HCI is a topic which helps your career as a web developer, but only if you feel incompetent in that topic (then it is a must) or it is done very well. Neural Networks is a topic which has more potential of being really interesting hardcore computer science stuff, where you indeed learn a better understanding about something. If you are interested in NN, you should not pass the opportunity to get an education which is not narrowly concentrated on the domain of web development -- and, after all, perhaps find more interest in other stuff (it is always good to know other directions you would perhaps like to go into for the future).
Neural networks sound cool until you read the fine print:
In modern software implementations of
artificial neural networks the
approach inspired by biology has more
or less been abandoned for a more
practical approach based on statistics
and signal processing.
This is something that has mystified me for years. Here you have an amazingly complex and powerful control system (real-world biological neural networks), and an academic discipline that appears to be about modeling these systems in software but that has in reality abandoned that activity.
If you're doing web development, your time is probably better spent in the HCI course.
Go with what interests you the most. The HCI stuff will be much easier to pick up later as needed, you'll likely never get another chance to learn about neural networks!

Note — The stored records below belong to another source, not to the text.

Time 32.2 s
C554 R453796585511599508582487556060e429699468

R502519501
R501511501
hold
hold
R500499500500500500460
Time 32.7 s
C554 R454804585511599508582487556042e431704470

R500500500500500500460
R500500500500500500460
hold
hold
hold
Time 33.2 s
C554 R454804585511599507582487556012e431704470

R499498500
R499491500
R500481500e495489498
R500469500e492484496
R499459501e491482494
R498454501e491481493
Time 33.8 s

For prospective employers (at least the good ones!) you need to show a passion and excitement about what you do. I'd sooner hire someone who can enthusiastically talk about neural networks than someone who has an extra credit in HCI.
Unless you want to do the research end of the world, ie, get a Masters/PhD, go HCI.

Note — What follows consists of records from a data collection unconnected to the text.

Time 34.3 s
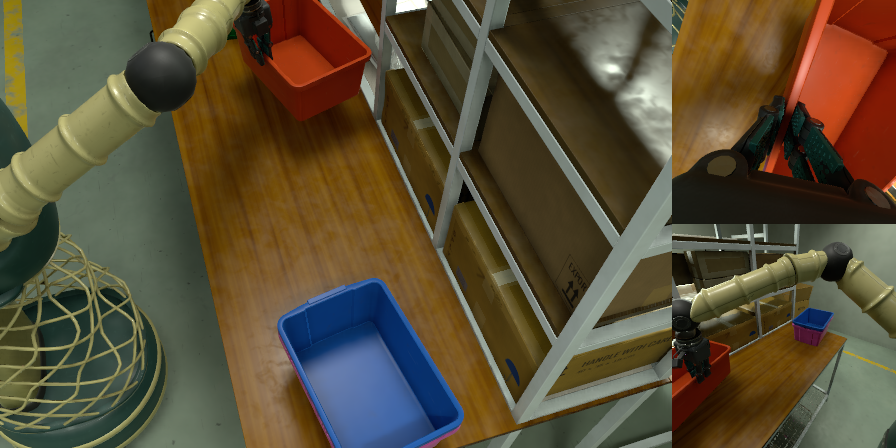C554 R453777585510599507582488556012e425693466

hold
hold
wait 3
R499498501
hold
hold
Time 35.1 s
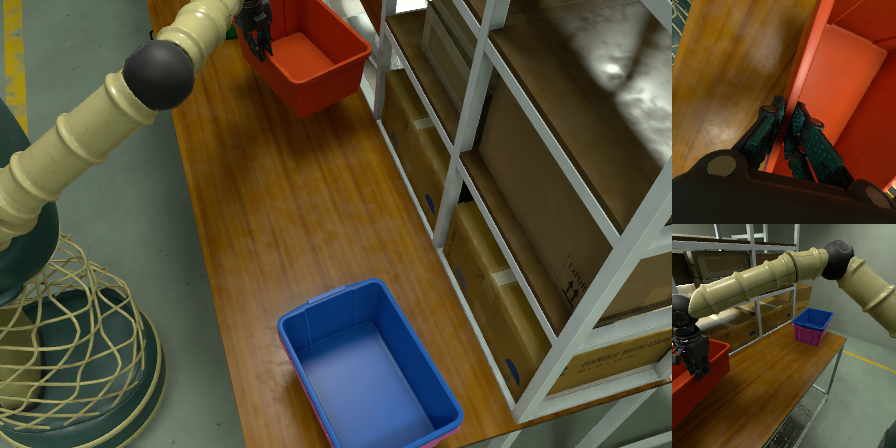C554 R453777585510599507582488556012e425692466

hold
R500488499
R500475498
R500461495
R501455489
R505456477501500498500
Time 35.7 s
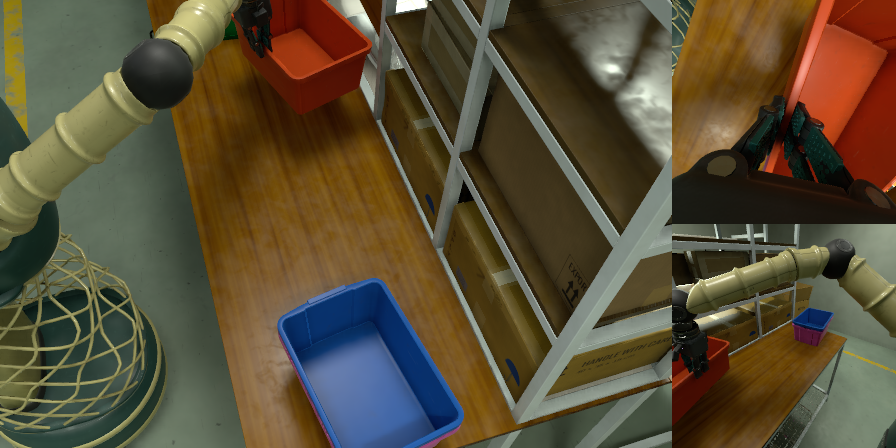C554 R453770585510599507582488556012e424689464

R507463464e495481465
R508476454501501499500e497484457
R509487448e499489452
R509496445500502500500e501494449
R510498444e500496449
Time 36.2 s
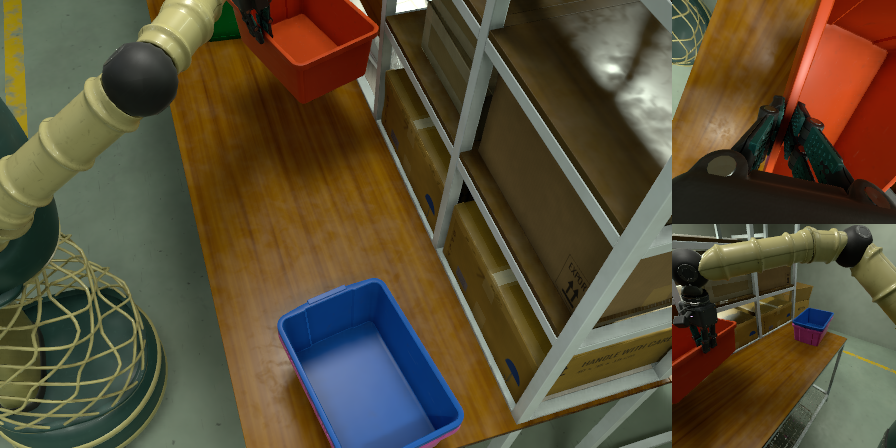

I studied Neural Computation at University when I studied AI. I now run my own company. The number of times since I studied that I have used my NN skills equals zero. I'm glad I did it, as it was quite fascinating, but I would have found HCI much more useful from the position I'm at now. I think that you'd pick up a lot more insight from an HCI course relevant to the software industry, but if you think you experience should be more on the esoteric/almost arty side of development, go for NN.
Which sounds like more fun? Or, equivalently, which will you work harder at? Pick that one.
Did two courses in NN and some other AI-courses - its fun to poke round with that stuff and I actually managed to implement the stuff in some of the things I've done like face-recognition, and it's useful in some other areas to if you wanna plot your lab data etc. I have never used the NN:s in my web development career though I am sure it could be used for something however what it all really boils down to is to find a client or employee willing pay for it when you can just take the straight path. So I would rather read book about it if I wasn't that hardcore about it.
Fundamental Neural Networks doesn't take to much knowledge in math, and was what I used in my first course.
as a programmer to be you need the knowledge of neural network. if parallel processing is the way to go in hardware then future programmers must be knowledgable in neural network. don't forget that NN works better with noise or imprecise data but other systems may not. Note that most data we use for analysis are sample data which is a fraction of the whole and you could imagine if some in the sample are way off. so you need knowledge of NN if you want to last in computer programming field.